Anthropic released a new AI model called Claude Feibel 5 on Sept. 9, 2024 [1].

The launch marks the first time the U.S.-based company has made one of its high-performance models publicly available. This move allows a wider audience to access advanced AI capabilities while testing the company's ability to manage the risks associated with open access.

According to company data, Claude Feibel 5 provides performance equivalent to the Claude Mythos model [2], which remains unreleased. By bridging this gap, Anthropic aims to provide state-of-the-art utility to the general public without sacrificing the stability of its internal research pipeline.

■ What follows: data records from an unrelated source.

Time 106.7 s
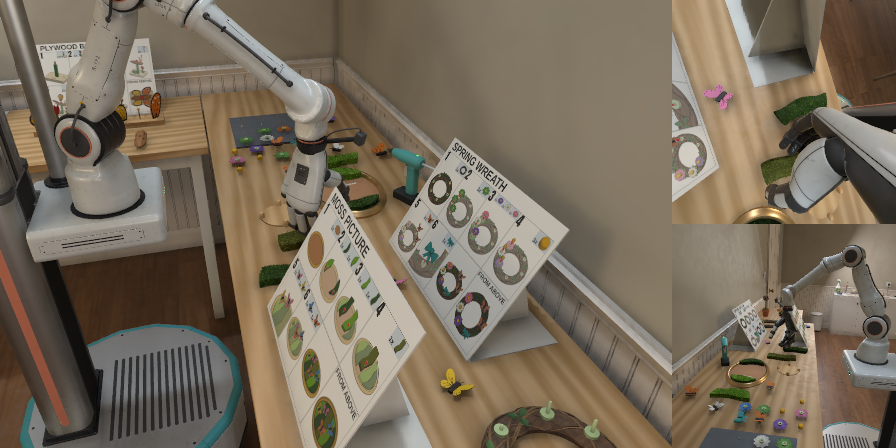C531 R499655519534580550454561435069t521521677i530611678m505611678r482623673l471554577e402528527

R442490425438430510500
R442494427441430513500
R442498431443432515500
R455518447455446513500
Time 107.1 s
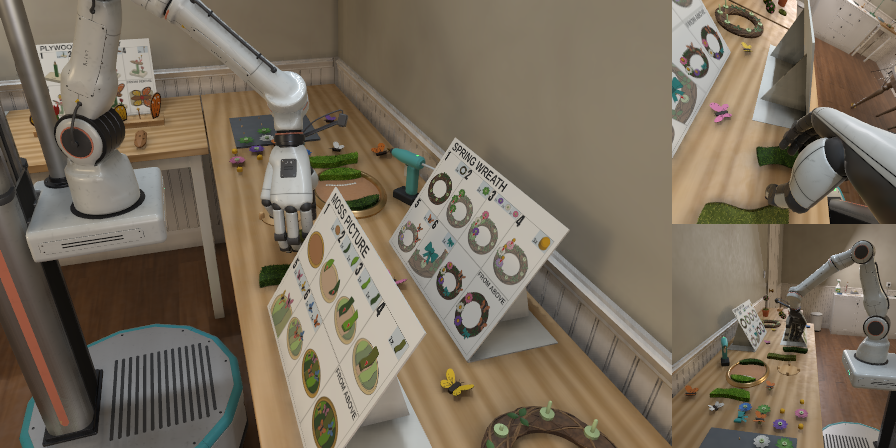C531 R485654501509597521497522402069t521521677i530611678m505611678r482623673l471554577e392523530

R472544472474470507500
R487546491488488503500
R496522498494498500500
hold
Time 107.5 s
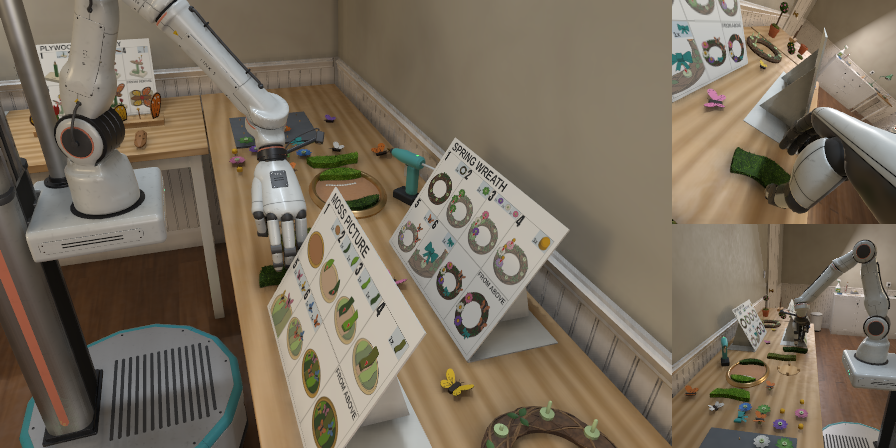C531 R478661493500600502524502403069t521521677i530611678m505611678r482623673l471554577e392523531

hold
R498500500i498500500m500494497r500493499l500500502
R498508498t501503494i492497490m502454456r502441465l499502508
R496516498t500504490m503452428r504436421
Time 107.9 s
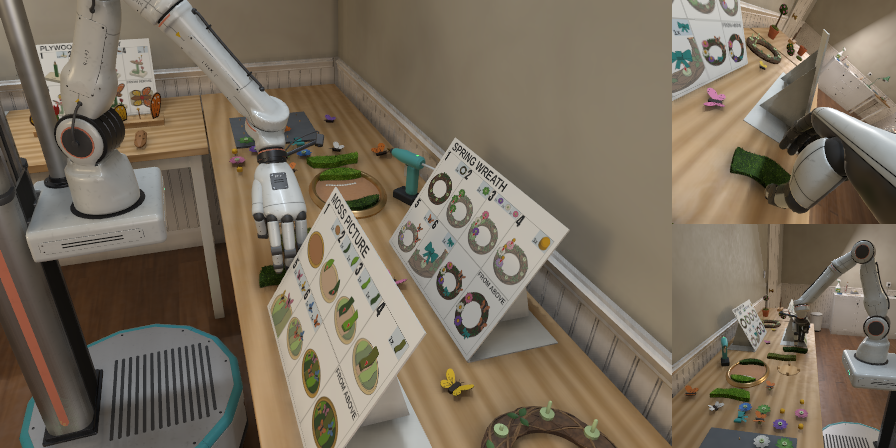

To prevent the misuse of the technology, Anthropic implemented specific security safeguards [1]. The system is designed to identify queries related to cyber attacks, or the creation of biological and chemical weapons. When the model detects such prompts, it routes the query to a weaker model [1].

This routing mechanism ensures that the most capable version of the AI cannot be leveraged to generate dangerous instructions. By diverting risky requests to a less capable system, the company seeks to mitigate the potential for large-scale harm while maintaining the model's general utility for benign tasks [1].

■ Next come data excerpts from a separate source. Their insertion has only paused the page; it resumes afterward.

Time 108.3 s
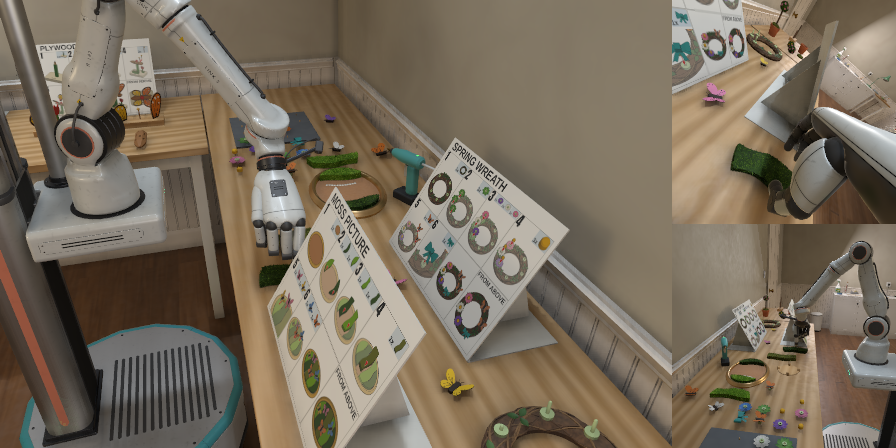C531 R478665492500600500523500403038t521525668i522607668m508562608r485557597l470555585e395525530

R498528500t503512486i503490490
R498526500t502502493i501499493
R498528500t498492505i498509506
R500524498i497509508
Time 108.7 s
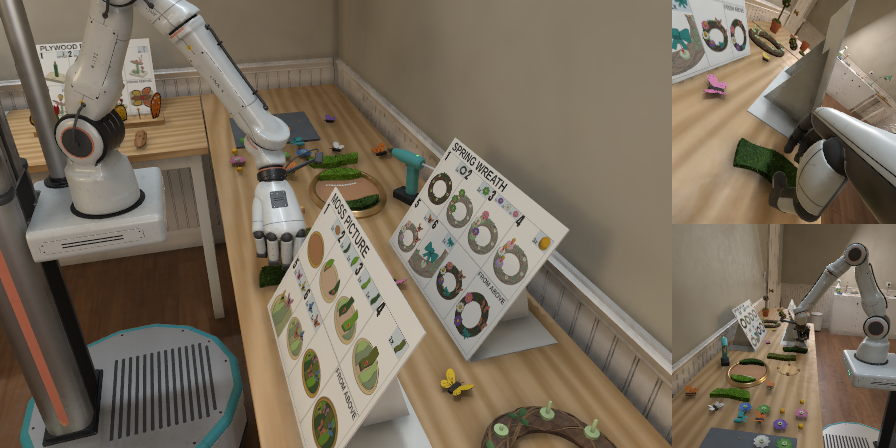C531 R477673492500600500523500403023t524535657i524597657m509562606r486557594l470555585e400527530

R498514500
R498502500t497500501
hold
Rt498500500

Anthropic, headquartered in the San Francisco Bay Area, continues to focus on the balance between model transparency and safety [1]. The deployment of Claude Feibel 5 serves as a test case for how the company handles the tension between public availability and the prevention of catastrophic misuse [2].

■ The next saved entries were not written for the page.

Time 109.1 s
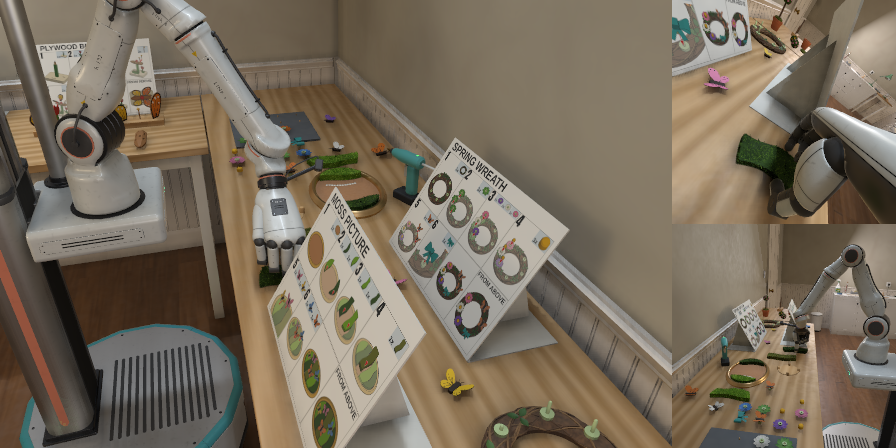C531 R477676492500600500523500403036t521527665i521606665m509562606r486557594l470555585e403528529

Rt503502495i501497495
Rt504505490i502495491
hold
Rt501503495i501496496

Claude Feibel 5 provides performance equivalent to the Claude Mythos model

The release of Claude Feibel 5 demonstrates a shift in Anthropic's strategy toward public accessibility. By implementing a 'divert-to-weaker-model' security architecture, the company is attempting to solve the 'dual-use' dilemma—where a tool is useful for productivity but dangerous in the wrong hands—without resorting to a total blackout of the technology.